The stock price of Apex Mining rose 35 percent. Its subsidiary Monte Oro Resources is Razon’s corporate vehicle for taking a 30 percent interest in SC 72. Even the price of PXP Energy’s mother firm, the Salim-controlled Philex Mining, rose 21 percent. The price of Forum Pacific, owned by the William Gatchalian group whose service contract No. 40 is in the Cebu area far from the Reed Bank, rose 27 percent. All of this thanks to Cusi’s announcement.
This of course is nothing new. Fortunes were made, and most of our oil companies listed in the stock market grew over reports – many of which turned out to be false — that the Sampaguita Field wells struck oil in 1976. A Marcos-controlled newspaper once even reported the strongman and several other high-ranking officials flying over the Reed Bank, purportedly observing gas and oil “flowing and flaring” from the exploration well. Months after the surge in these oil companies’ share prices, they plunged when the exploration stopped.
More recently, stock prices of PXP Energy (Philex Petroleum then), its mother firm Philex, and Apex Mining surged in the months before the survey vessel MV Veritas Voyager sailed into the Reed Bank in March 2011.

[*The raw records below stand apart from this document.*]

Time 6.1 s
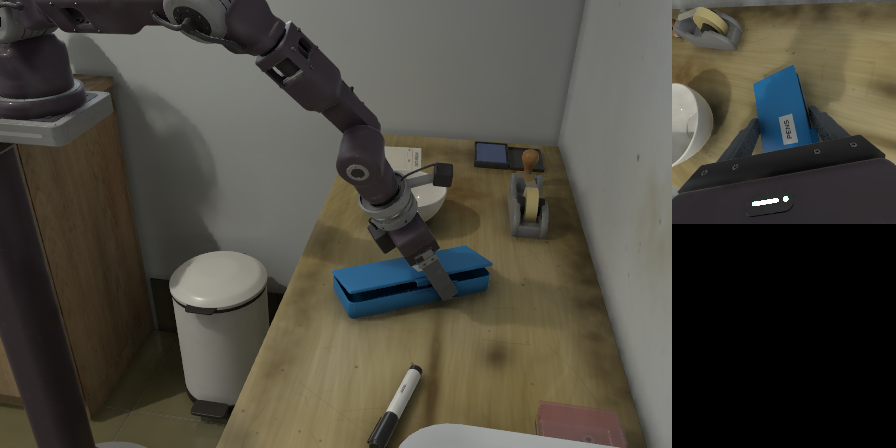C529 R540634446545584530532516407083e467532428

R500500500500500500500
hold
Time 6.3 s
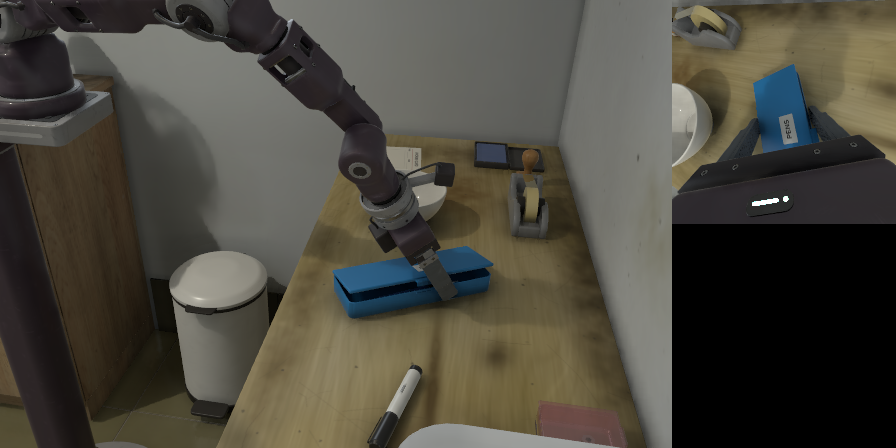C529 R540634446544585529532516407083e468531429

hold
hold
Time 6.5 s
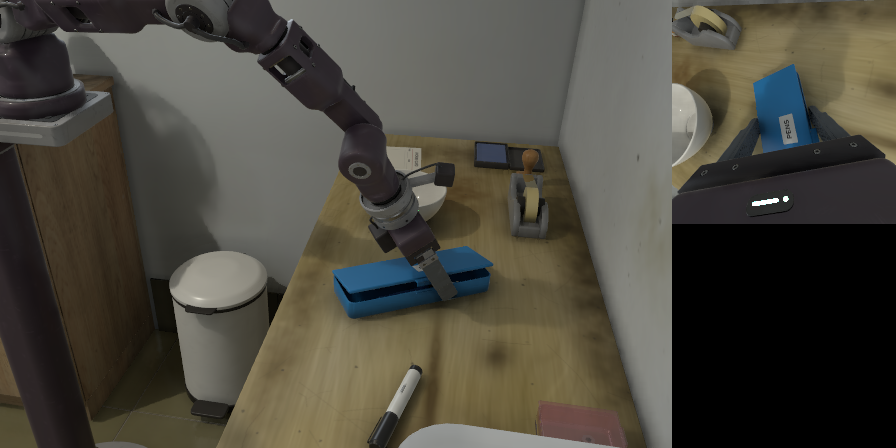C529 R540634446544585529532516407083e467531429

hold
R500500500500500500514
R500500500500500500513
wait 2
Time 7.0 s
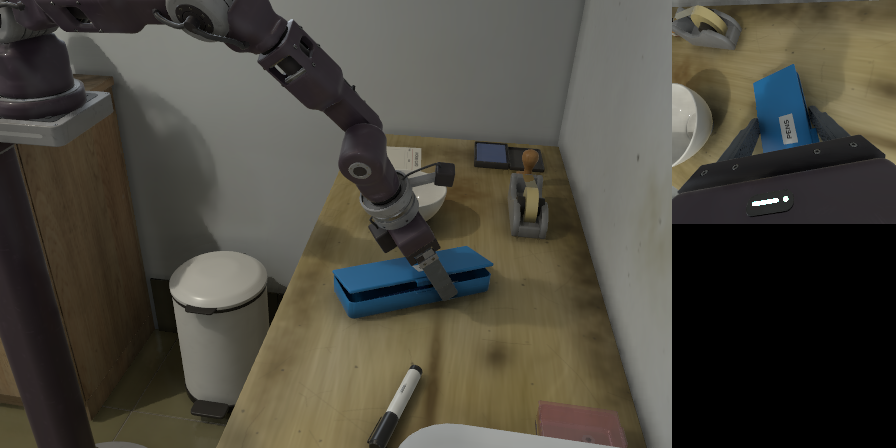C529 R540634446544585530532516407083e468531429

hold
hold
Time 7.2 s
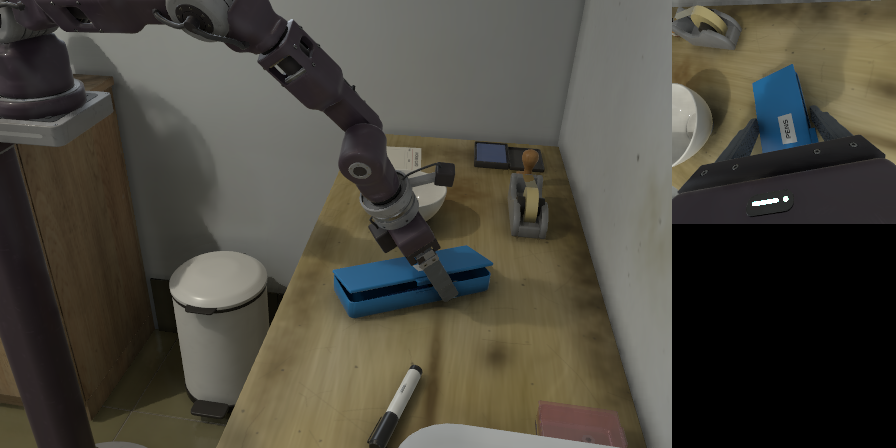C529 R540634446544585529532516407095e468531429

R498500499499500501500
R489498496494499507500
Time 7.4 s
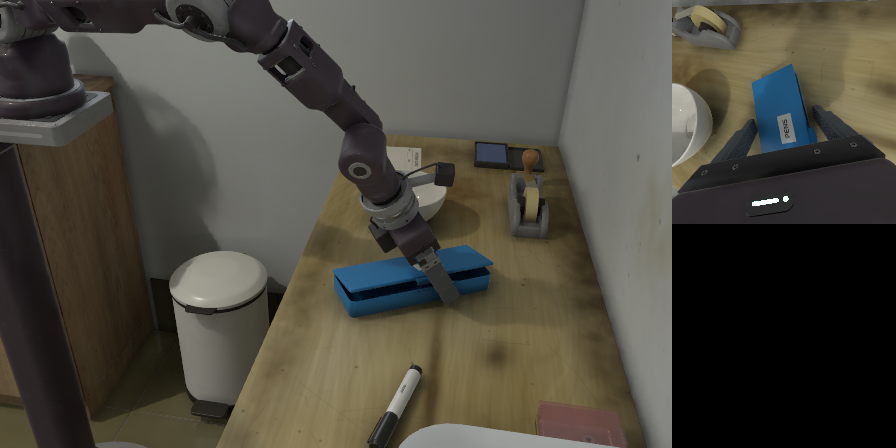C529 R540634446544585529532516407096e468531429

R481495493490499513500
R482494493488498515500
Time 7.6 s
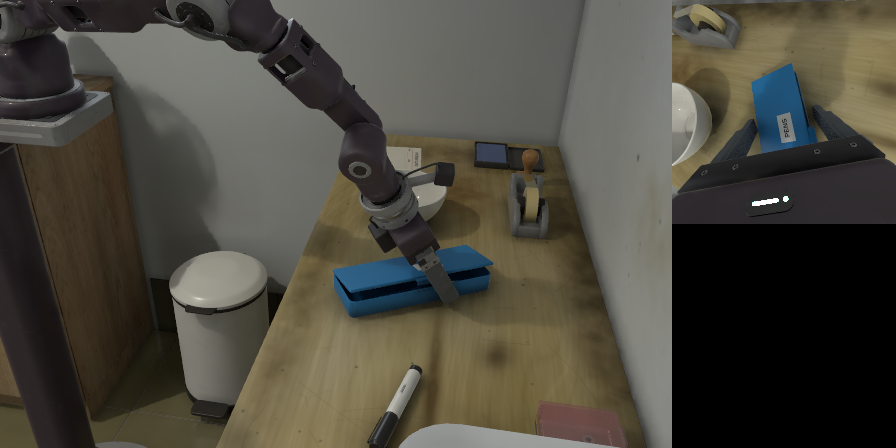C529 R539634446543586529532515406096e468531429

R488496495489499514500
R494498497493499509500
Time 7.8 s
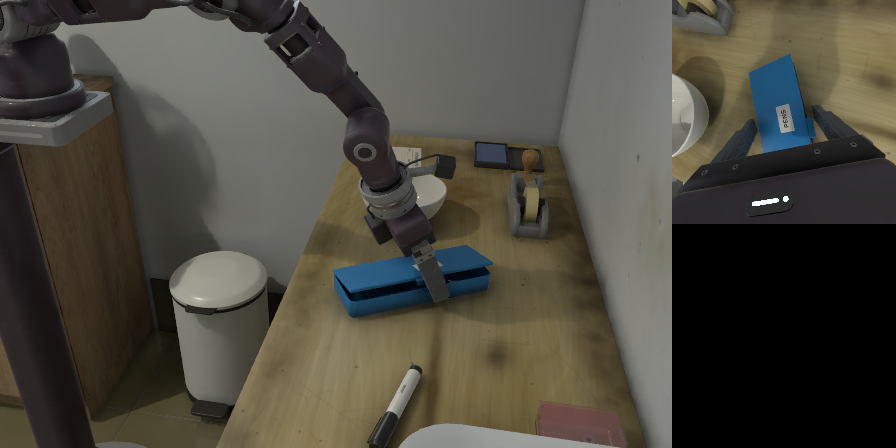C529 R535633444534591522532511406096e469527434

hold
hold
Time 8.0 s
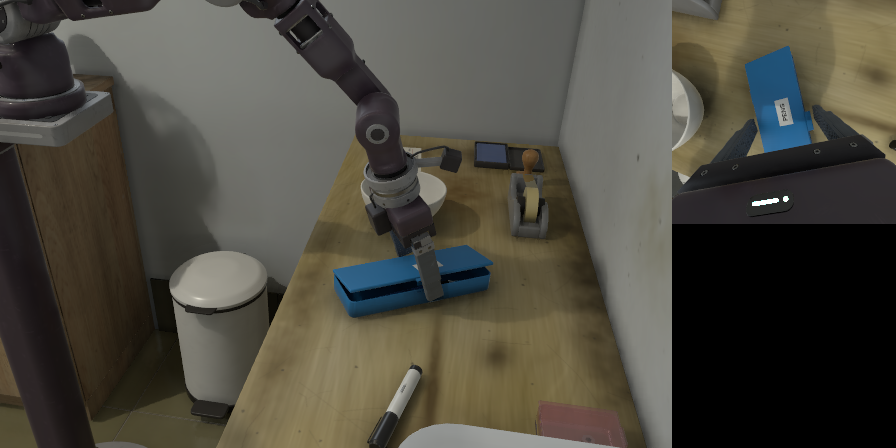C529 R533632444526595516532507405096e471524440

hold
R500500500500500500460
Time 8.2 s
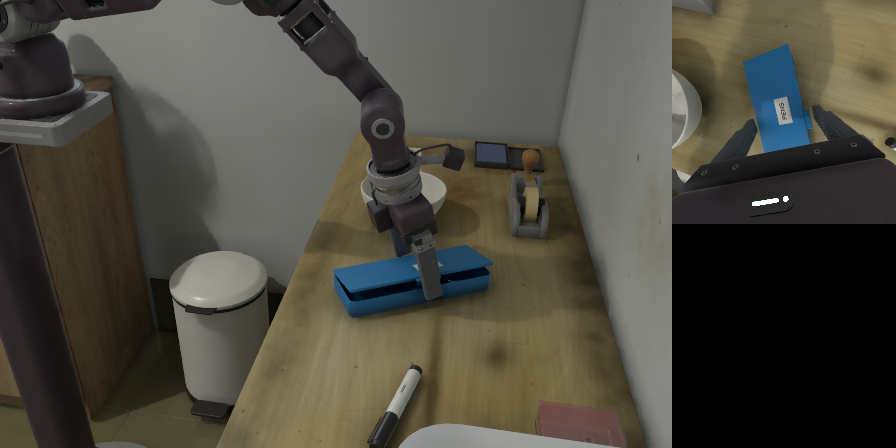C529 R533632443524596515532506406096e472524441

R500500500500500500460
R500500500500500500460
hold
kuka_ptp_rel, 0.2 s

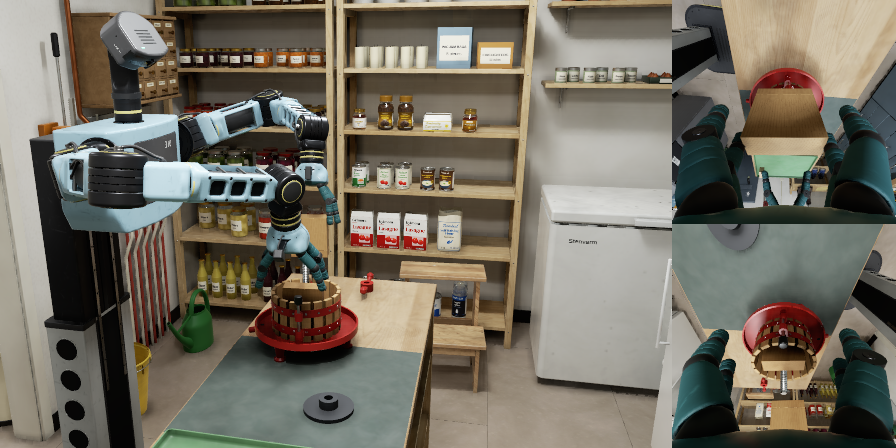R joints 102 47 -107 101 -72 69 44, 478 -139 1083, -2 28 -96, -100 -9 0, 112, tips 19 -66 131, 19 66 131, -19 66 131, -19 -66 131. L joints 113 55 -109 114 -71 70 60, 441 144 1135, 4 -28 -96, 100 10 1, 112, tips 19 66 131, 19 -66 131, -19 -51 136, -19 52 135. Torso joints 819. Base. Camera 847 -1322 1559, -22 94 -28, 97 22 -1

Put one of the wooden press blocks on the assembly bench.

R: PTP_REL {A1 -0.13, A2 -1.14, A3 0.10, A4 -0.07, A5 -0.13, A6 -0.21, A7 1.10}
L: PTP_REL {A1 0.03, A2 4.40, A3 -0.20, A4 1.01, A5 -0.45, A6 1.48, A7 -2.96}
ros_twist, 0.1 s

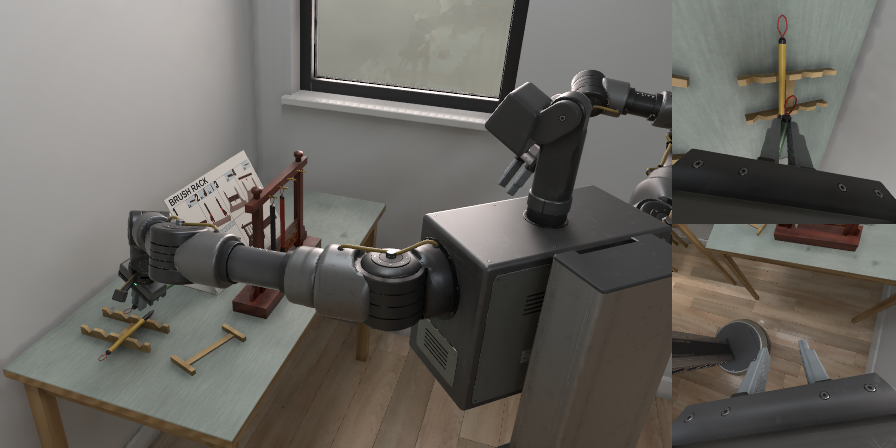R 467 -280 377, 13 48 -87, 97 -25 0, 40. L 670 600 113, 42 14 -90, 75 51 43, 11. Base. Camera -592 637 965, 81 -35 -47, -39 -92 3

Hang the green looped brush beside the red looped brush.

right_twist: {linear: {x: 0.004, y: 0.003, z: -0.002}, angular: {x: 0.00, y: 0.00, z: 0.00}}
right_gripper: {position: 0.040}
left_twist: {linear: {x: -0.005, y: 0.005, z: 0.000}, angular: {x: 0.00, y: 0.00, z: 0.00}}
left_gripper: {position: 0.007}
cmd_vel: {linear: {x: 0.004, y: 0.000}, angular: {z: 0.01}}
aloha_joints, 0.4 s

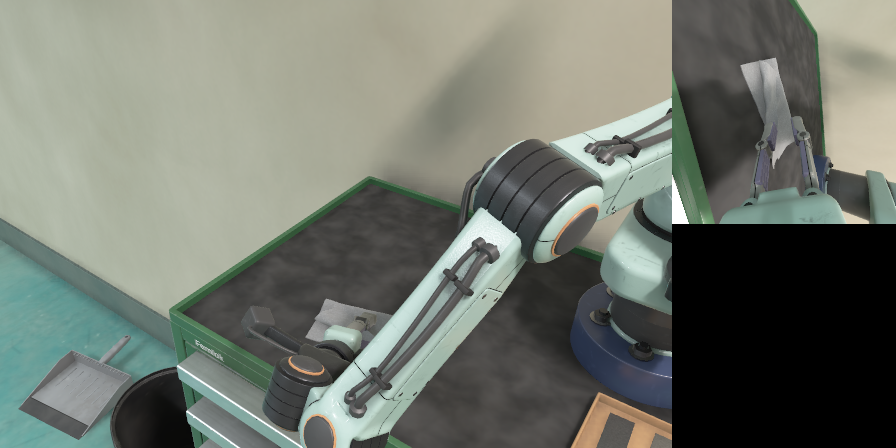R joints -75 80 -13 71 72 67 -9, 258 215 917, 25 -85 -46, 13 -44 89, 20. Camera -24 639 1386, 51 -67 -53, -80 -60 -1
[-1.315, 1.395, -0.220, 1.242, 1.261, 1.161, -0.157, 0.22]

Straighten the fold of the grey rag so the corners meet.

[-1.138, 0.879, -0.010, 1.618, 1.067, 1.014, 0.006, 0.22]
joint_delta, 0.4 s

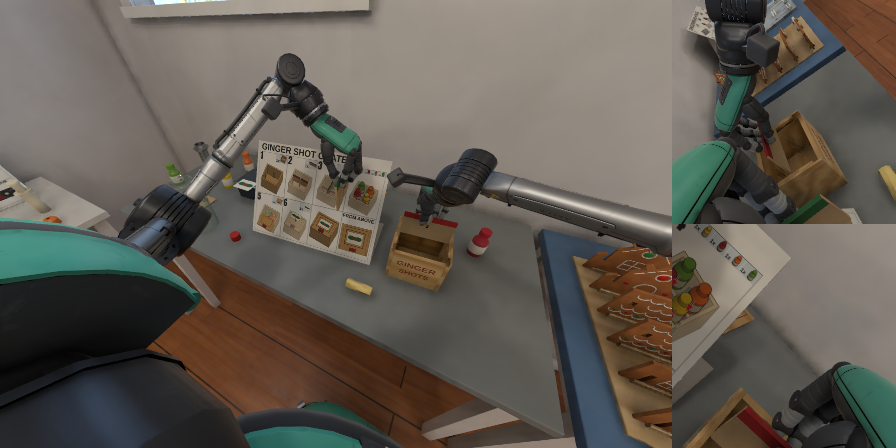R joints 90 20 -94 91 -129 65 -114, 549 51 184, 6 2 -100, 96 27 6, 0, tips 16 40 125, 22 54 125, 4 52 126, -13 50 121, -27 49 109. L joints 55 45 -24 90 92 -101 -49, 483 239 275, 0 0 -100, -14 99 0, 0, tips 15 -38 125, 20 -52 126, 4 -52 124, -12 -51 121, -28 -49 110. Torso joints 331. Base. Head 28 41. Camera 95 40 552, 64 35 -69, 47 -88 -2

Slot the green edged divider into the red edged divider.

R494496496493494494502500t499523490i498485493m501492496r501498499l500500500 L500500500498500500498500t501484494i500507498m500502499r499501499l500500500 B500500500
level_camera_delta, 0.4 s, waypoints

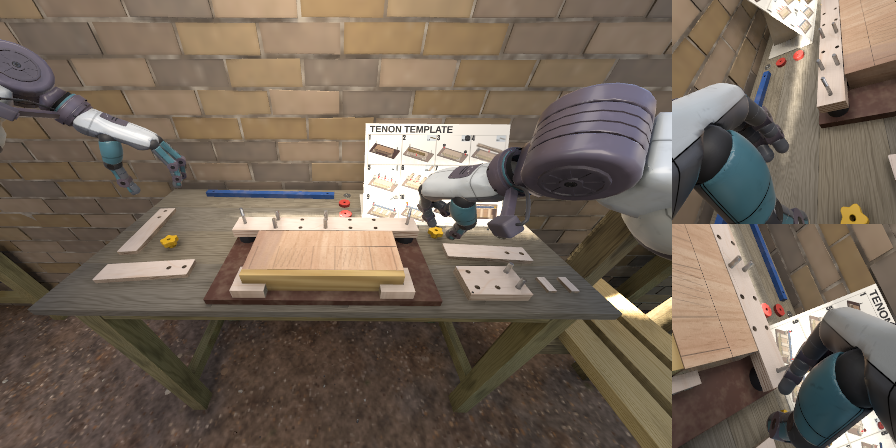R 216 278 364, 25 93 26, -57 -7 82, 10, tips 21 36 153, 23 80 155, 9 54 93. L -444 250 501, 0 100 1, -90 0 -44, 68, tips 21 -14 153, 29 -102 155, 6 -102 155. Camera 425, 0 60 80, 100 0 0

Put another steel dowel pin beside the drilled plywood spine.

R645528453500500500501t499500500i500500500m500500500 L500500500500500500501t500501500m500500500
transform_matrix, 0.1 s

After the Chinese blocked it and the energy department ordered all activities in the Reed Bank stopped, share prices of these firms tumbled and slid to unheard of levels. And why shouldn’t they? Its business model was based on becoming a major energy firm when it develops the Reed Bank. When that seemed improbable, its losses has neared P1 billion from 2012 to last year.
Having their stocks “sizzle” after Cusi’s announcement could recover their lost investments through a stock market play. Indeed I heard rumors from my old stockbrokers contacts (I had been a business reporter for many years) that there were some quiet accumulation of PXP shares days before Cusi’s announcement was made.
*See Muscolino, Micah “Past and Present Resource Disputes in the South China Sea: The Case of Reed Bank,” Georgetown University.
**After a year of research on this topic, I haven’t been able to find an executive or administrative order referring to the Reed Bank as “Recto Bank.”